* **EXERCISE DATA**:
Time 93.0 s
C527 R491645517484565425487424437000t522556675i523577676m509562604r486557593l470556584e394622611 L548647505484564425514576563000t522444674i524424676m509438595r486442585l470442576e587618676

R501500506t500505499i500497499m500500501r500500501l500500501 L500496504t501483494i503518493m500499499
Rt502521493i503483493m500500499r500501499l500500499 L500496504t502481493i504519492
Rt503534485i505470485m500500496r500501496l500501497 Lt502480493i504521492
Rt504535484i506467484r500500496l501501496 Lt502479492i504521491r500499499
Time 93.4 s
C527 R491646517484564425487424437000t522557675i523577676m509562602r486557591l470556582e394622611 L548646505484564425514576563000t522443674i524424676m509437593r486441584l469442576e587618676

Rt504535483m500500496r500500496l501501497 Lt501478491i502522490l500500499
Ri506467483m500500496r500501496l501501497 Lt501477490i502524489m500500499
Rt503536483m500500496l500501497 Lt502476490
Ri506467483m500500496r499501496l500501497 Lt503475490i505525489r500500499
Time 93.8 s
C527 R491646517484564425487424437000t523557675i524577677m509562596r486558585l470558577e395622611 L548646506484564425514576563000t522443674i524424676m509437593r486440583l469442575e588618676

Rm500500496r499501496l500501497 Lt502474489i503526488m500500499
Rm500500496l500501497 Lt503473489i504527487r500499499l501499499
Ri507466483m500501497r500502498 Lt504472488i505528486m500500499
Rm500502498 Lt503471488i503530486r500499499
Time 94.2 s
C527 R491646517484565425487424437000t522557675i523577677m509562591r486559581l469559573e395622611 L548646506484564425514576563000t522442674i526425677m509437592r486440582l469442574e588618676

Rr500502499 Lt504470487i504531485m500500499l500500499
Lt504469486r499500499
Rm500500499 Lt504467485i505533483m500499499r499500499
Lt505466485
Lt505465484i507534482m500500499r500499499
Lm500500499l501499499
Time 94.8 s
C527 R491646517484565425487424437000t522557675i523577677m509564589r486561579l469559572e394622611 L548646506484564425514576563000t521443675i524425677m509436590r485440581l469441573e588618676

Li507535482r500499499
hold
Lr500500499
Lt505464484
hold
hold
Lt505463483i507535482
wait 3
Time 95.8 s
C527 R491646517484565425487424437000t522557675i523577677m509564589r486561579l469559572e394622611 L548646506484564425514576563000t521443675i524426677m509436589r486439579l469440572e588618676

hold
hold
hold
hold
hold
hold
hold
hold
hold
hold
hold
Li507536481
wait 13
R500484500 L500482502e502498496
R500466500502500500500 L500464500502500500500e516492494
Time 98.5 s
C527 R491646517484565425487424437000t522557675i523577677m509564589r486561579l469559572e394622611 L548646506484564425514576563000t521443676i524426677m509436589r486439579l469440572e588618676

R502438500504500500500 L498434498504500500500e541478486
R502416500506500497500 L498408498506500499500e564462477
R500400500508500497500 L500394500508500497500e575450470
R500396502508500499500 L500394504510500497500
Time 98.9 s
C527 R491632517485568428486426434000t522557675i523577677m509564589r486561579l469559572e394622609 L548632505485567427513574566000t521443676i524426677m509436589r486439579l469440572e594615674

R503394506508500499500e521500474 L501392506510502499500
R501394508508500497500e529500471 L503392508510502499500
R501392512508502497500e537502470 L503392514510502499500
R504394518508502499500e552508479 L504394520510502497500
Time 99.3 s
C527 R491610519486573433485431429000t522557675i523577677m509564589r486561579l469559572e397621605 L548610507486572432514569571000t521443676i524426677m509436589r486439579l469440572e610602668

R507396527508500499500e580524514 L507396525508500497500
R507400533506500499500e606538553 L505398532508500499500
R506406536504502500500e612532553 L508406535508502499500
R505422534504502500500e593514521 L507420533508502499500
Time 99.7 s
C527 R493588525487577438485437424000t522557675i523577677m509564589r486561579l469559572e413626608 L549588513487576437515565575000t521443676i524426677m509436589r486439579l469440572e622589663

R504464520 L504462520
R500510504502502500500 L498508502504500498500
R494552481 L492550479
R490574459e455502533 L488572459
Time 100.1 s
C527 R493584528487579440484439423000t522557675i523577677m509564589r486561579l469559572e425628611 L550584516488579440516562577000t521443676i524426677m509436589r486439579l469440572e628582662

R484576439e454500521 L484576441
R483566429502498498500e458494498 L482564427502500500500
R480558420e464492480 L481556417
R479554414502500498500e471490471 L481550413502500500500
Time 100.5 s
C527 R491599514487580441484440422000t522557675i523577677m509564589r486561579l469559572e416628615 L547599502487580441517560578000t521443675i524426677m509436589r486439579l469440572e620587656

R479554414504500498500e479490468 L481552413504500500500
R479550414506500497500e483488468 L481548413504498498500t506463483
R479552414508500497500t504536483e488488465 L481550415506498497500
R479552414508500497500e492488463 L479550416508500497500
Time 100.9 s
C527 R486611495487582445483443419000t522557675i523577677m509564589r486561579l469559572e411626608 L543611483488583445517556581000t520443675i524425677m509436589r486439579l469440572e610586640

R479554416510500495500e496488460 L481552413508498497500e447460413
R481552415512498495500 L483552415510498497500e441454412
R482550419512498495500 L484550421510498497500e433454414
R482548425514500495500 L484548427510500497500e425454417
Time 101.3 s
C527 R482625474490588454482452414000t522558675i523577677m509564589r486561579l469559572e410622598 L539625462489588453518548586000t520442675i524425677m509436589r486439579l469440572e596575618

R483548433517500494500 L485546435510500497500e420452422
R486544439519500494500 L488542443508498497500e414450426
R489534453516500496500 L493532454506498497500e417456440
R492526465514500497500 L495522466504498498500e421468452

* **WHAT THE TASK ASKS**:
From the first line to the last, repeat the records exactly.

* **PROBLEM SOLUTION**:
Time 93.0 s
C527 R491645517484565425487424437000t522556675i523577676m509562604r486557593l470556584e394622611 L548647505484564425514576563000t522444674i524424676m509438595r486442585l470442576e587618676

R501500506t500505499i500497499m500500501r500500501l500500501 L500496504t501483494i503518493m500499499
Rt502521493i503483493m500500499r500501499l500500499 L500496504t502481493i504519492
Rt503534485i505470485m500500496r500501496l500501497 Lt502480493i504521492
Rt504535484i506467484r500500496l501501496 Lt502479492i504521491r500499499
Time 93.4 s
C527 R491646517484564425487424437000t522557675i523577676m509562602r486557591l470556582e394622611 L548646505484564425514576563000t522443674i524424676m509437593r486441584l469442576e587618676

Rt504535483m500500496r500500496l501501497 Lt501478491i502522490l500500499
Ri506467483m500500496r500501496l501501497 Lt501477490i502524489m500500499
Rt503536483m500500496l500501497 Lt502476490
Ri506467483m500500496r499501496l500501497 Lt503475490i505525489r500500499
Time 93.8 s
C527 R491646517484564425487424437000t523557675i524577677m509562596r486558585l470558577e395622611 L548646506484564425514576563000t522443674i524424676m509437593r486440583l469442575e588618676

Rm500500496r499501496l500501497 Lt502474489i503526488m500500499
Rm500500496l500501497 Lt503473489i504527487r500499499l501499499
Ri507466483m500501497r500502498 Lt504472488i505528486m500500499
Rm500502498 Lt503471488i503530486r500499499
Time 94.2 s
C527 R491646517484565425487424437000t522557675i523577677m509562591r486559581l469559573e395622611 L548646506484564425514576563000t522442674i526425677m509437592r486440582l469442574e588618676

Rr500502499 Lt504470487i504531485m500500499l500500499
Lt504469486r499500499
Rm500500499 Lt504467485i505533483m500499499r499500499
Lt505466485
Lt505465484i507534482m500500499r500499499
Lm500500499l501499499
Time 94.8 s
C527 R491646517484565425487424437000t522557675i523577677m509564589r486561579l469559572e394622611 L548646506484564425514576563000t521443675i524425677m509436590r485440581l469441573e588618676

Li507535482r500499499
hold
Lr500500499
Lt505464484
hold
hold
Lt505463483i507535482
wait 3
Time 95.8 s
C527 R491646517484565425487424437000t522557675i523577677m509564589r486561579l469559572e394622611 L548646506484564425514576563000t521443675i524426677m509436589r486439579l469440572e588618676

hold
hold
hold
hold
hold
hold
hold
hold
hold
hold
hold
Li507536481
wait 13
R500484500 L500482502e502498496
R500466500502500500500 L500464500502500500500e516492494
Time 98.5 s
C527 R491646517484565425487424437000t522557675i523577677m509564589r486561579l469559572e394622611 L548646506484564425514576563000t521443676i524426677m509436589r486439579l469440572e588618676

R502438500504500500500 L498434498504500500500e541478486
R502416500506500497500 L498408498506500499500e564462477
R500400500508500497500 L500394500508500497500e575450470
R500396502508500499500 L500394504510500497500
Time 98.9 s
C527 R491632517485568428486426434000t522557675i523577677m509564589r486561579l469559572e394622609 L548632505485567427513574566000t521443676i524426677m509436589r486439579l469440572e594615674

R503394506508500499500e521500474 L501392506510502499500
R501394508508500497500e529500471 L503392508510502499500
R501392512508502497500e537502470 L503392514510502499500
R504394518508502499500e552508479 L504394520510502497500
Time 99.3 s
C527 R491610519486573433485431429000t522557675i523577677m509564589r486561579l469559572e397621605 L548610507486572432514569571000t521443676i524426677m509436589r486439579l469440572e610602668

R507396527508500499500e580524514 L507396525508500497500
R507400533506500499500e606538553 L505398532508500499500
R506406536504502500500e612532553 L508406535508502499500
R505422534504502500500e593514521 L507420533508502499500
Time 99.7 s
C527 R493588525487577438485437424000t522557675i523577677m509564589r486561579l469559572e413626608 L549588513487576437515565575000t521443676i524426677m509436589r486439579l469440572e622589663

R504464520 L504462520
R500510504502502500500 L498508502504500498500
R494552481 L492550479
R490574459e455502533 L488572459
Time 100.1 s
C527 R493584528487579440484439423000t522557675i523577677m509564589r486561579l469559572e425628611 L550584516488579440516562577000t521443676i524426677m509436589r486439579l469440572e628582662

R484576439e454500521 L484576441
R483566429502498498500e458494498 L482564427502500500500
R480558420e464492480 L481556417
R479554414502500498500e471490471 L481550413502500500500
Time 100.5 s
C527 R491599514487580441484440422000t522557675i523577677m509564589r486561579l469559572e416628615 L547599502487580441517560578000t521443675i524426677m509436589r486439579l469440572e620587656

R479554414504500498500e479490468 L481552413504500500500
R479550414506500497500e483488468 L481548413504498498500t506463483
R479552414508500497500t504536483e488488465 L481550415506498497500
R479552414508500497500e492488463 L479550416508500497500
Time 100.9 s
C527 R486611495487582445483443419000t522557675i523577677m509564589r486561579l469559572e411626608 L543611483488583445517556581000t520443675i524425677m509436589r486439579l469440572e610586640

R479554416510500495500e496488460 L481552413508498497500e447460413
R481552415512498495500 L483552415510498497500e441454412
R482550419512498495500 L484550421510498497500e433454414
R482548425514500495500 L484548427510500497500e425454417
Time 101.3 s
C527 R482625474490588454482452414000t522558675i523577677m509564589r486561579l469559572e410622598 L539625462489588453518548586000t520442675i524425677m509436589r486439579l469440572e596575618

R483548433517500494500 L485546435510500497500e420452422
R486544439519500494500 L488542443508498497500e414450426
R489534453516500496500 L493532454506498497500e417456440
R492526465514500497500 L495522466504498498500e421468452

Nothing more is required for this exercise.